Now Is the Time to Open Your Heart_ A Novel - Alice Walker [32]
Every once in a while Baba would look at him and smile, a twinkle in his eye.
Toward nightfall Ram Dass realized this was his answer. The powerful drug had no effect whatsoever on Baba; to him it was absolutely nothing.
Kate’s first session with Grandmother had been seven hours long. She’d lifted the “brick,” which was more like a scale on the side of a very large reptile, and gotten inside the world where Grandmother lived. It was as if Grandmother had been waiting thousands of years to take her onto her lap. The teaching had begun immediately.
But underneath the palapa in the jungle the same dose of yagé left her unmoved; she’d sat out the entire session wondering when it would begin for her. Other people were clearly on their trips. Armando and his apprentice shaman, Cosmi, were busy with their songs and rattles and fans and agua florida. She watched it all as if it were a play.

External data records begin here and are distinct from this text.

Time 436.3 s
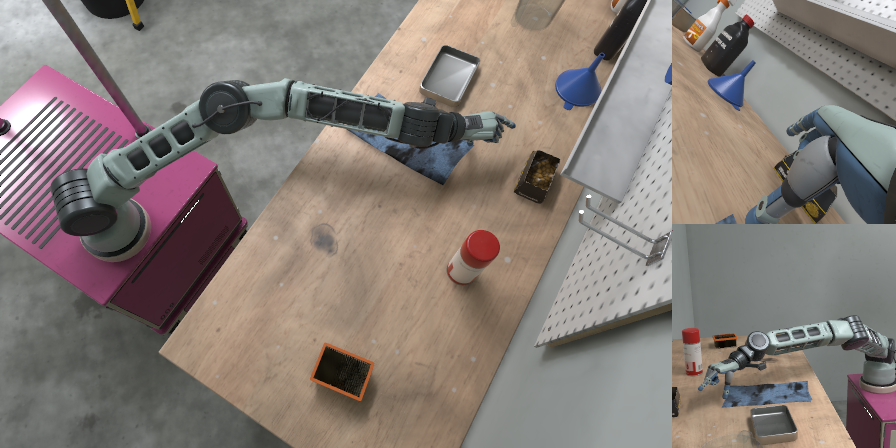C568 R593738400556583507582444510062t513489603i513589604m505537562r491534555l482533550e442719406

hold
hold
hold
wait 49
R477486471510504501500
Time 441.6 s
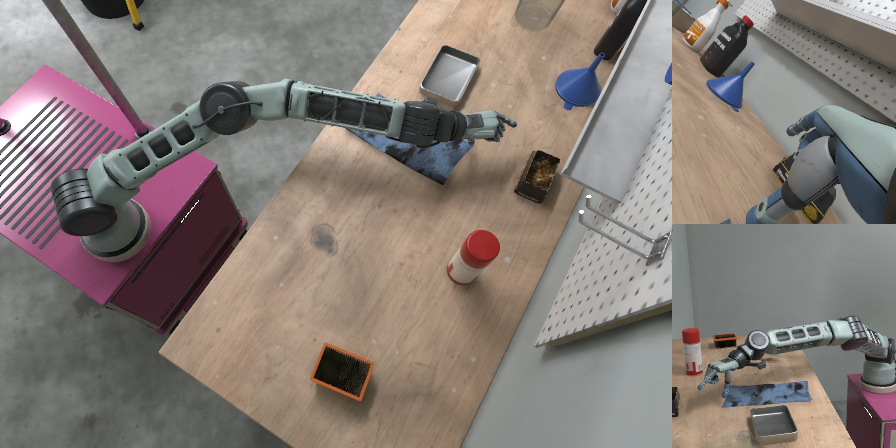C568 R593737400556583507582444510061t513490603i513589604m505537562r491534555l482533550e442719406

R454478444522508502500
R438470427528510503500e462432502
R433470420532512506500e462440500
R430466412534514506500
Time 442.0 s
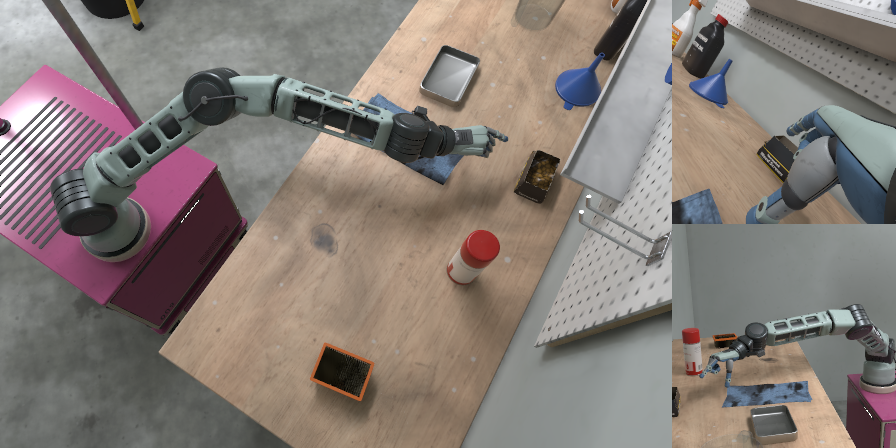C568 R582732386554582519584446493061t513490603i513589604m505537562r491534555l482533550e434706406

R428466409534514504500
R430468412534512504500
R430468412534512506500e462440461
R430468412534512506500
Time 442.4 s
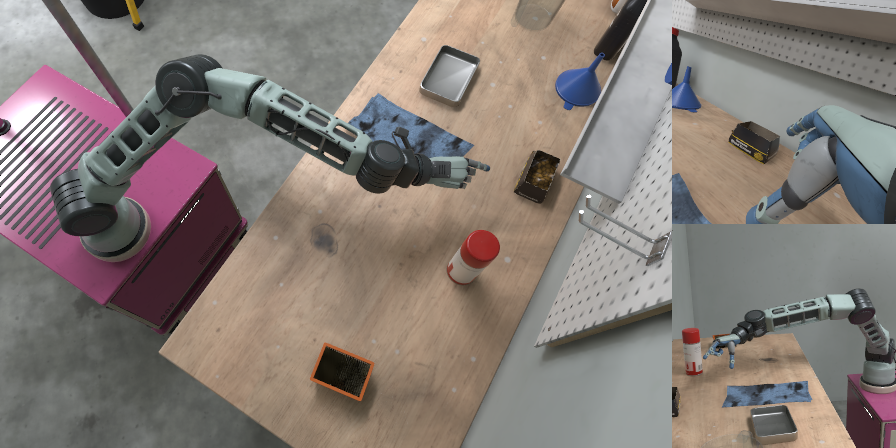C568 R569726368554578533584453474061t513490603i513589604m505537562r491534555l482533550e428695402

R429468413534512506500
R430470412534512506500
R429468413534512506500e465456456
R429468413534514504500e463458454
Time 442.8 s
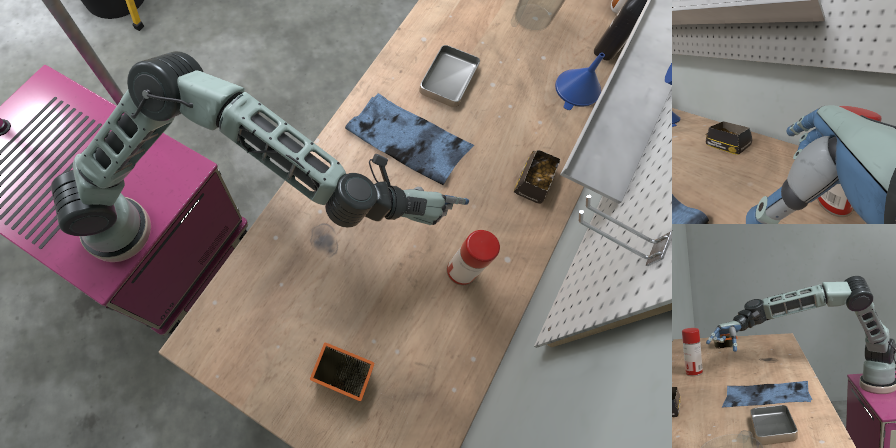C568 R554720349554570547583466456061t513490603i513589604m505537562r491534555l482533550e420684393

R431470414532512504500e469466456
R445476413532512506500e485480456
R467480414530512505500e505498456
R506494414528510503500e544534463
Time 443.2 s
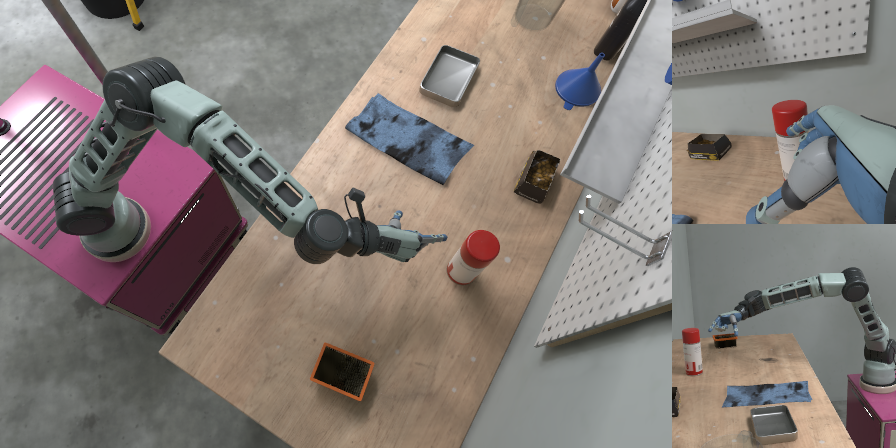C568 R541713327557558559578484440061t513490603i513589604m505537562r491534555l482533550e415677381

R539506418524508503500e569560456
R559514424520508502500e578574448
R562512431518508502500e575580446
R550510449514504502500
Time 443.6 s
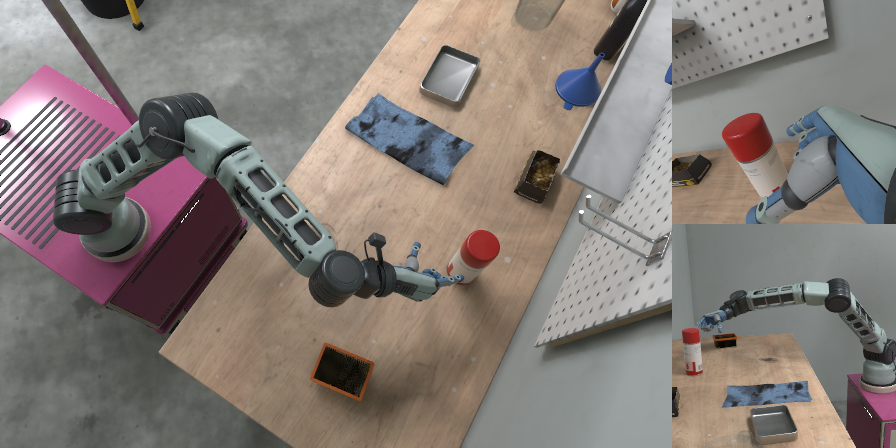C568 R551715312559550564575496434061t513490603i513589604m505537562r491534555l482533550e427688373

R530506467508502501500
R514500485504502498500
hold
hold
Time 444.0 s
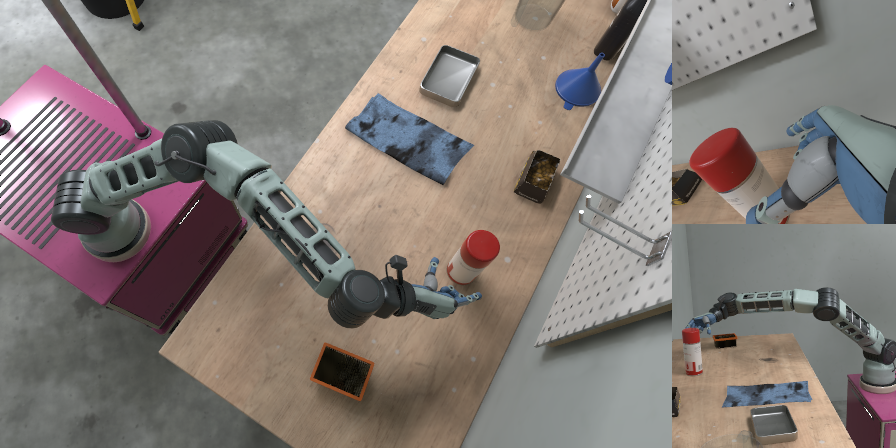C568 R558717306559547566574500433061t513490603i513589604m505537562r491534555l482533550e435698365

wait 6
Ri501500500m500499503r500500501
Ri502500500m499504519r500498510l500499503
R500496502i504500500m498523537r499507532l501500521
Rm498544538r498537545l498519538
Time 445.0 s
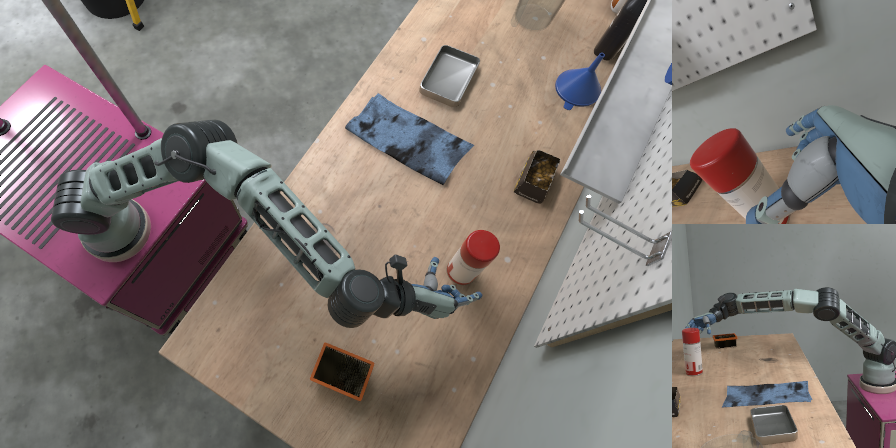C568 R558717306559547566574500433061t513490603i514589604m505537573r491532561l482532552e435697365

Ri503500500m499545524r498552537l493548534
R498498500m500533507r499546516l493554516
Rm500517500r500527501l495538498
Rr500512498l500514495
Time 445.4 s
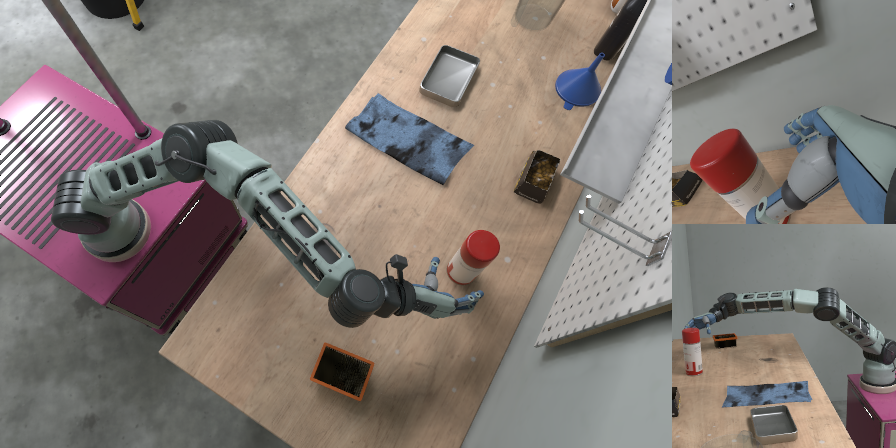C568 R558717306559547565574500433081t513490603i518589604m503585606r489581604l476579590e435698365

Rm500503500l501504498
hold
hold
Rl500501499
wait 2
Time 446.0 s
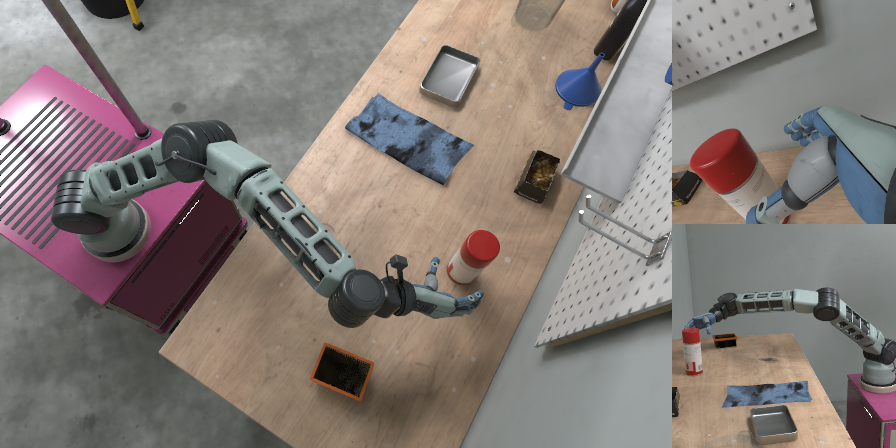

Lalika was holding herself rigidly, as if sitting in a runaway train, when Kate looked at her. The white woman next to her, short and slender with light brown braids wound around her head, was tossing about in her seat, eyes closed, moaning and crying. She had been incested from the time she could barely crawl. She had never been able to own this until she worked with Anunu. Now she owned it at every opportunity and had discussed it quite calmly in the dugout canoe that brought them to the camp. There was a deeper layer of suffering to be explored though, apparently, and she, already battered, was resisting it.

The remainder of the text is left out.